IIRC, he's intentionally leaving the box connected as he is looking for more
information on the people that did it.

Jamin W. Collins
-----Original Message-----
From: Jason Costomiris [mailto:[EMAIL PROTECTED]]
Sent: Thursday, September 21, 2000 6:15 AM
To: [EMAIL PROTECTED]
Subject: Re: More hacked server questions

On Wed, Sep 20, 2000 at 02:07:45PM -0500, Kerry Miller wrote:
: I've been tinkering with that server a little, got the logging working (at
: least partially) and have gotten a lot of interesting IP addresses in the
: log.  I'm tightening it up to stop them from hacking other people's
systems
: with it, and I don't even begin to know where to look for any software
they
: may have installed yet (other than their porn web server).

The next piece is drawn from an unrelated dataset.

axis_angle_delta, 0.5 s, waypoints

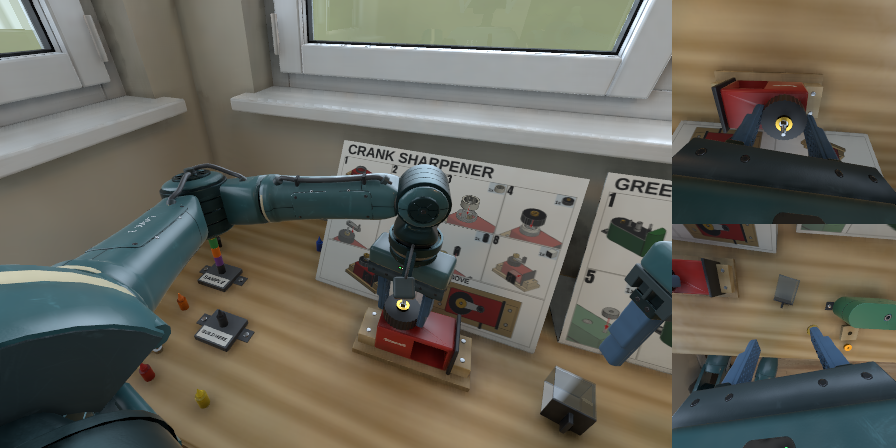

Well, for starters, TAKE IT OFF THE NETWORK!  Don't examine a hacked
machine with it on the network.  You're still giving them a jump-off
point.  Most likely the machine was rootkitted, and unless you've
"de-kitted" it, which is certainly not an exact science, you are most
likely still able to be connected to.  If you must have the machine
networked, do it on a private, firewalled LAN.

: I restarted the syslog and they rebooted the machine this morning (it's
: 1500 miles away...) and the messages file is working but I'm still not
: getting any entries in /var/log/secure, it's just a zero-length file.  The
: syslogd.conf file looks the same as mine so I guess it's ok.  Any ideas
how
: to get secure working?

They replaced your syslogd with a trojaned one that doesn't log anything.

--
Jason Costomiris <><           |  Technologist, geek, human.